Reading Mysteries

This started out to be a confession of my obsessive reading of all the Louise Penny Inspector Gamache novels over Christmas, but it made me think about my lifetime passion for reading mysteries and the kind of influence they have had. A few years ago a friend was taking a class about Nancy Drew (really!). She asked me if I had read Nancy Drew when I was young – she had not – and could I write something about that for her to share in her class. Here is that piece:

I was probably first drawn to these books because my name is Nancy. I don’t precisely remember when I started reading them, but I would guess I was 7 or 8. I think they were probably my first mystery books. I had begun reading at 3 and read everything I could get my hands on.

I lived in a neighborhood with a lot of girls about the same age and we did lots of fun and creative things together all the time. We also shared our books, and I may have first heard of Nancy Drew from my friend Marilyn who was a grade ahead of me in school and often told me about new things she had learned.

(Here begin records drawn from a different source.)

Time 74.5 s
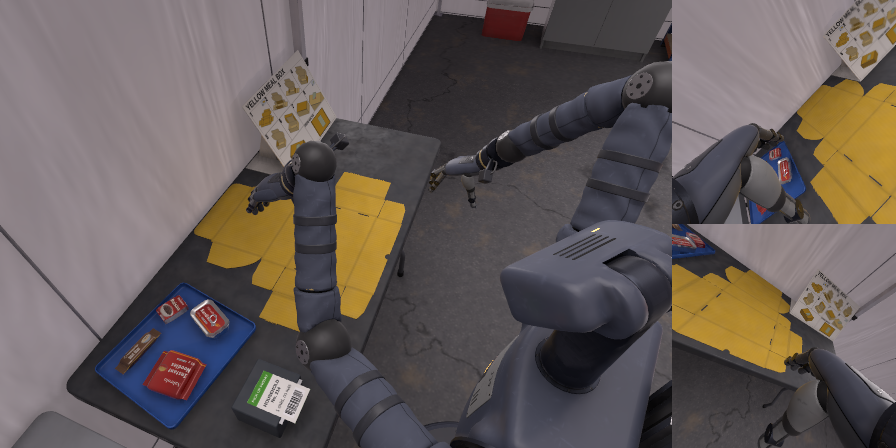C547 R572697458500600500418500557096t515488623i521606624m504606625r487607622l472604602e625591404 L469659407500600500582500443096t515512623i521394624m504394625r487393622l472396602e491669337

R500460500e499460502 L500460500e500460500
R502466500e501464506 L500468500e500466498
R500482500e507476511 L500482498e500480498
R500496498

My parents were also avid readers who took me to the library all the time, and they may have given me the first book for a birthday or Christmas gift. My friends and I  read all the Nancy Drew books that were available, and we were always excited when a new one came out. It became very important to me to read them in order of publication, a habit that has stayed with me for all my reading, especially of mystery fiction.

The characters, especially the three girls, were fascinating and important to us as young girls. We were already strong, independent girls, and these books simply made sense to us. I think having these young women as models encouraged us in school and in our other interests. We learned  from these books what we already seemed to know in our own lives, that women could be strong and intelligent, leaders and creative thinkers, and have lasting friendships. Our imaginative play included acting out these stories, and I wasn’t always Nancy! We didn’t always follow the plot lines, but often developed our own stories.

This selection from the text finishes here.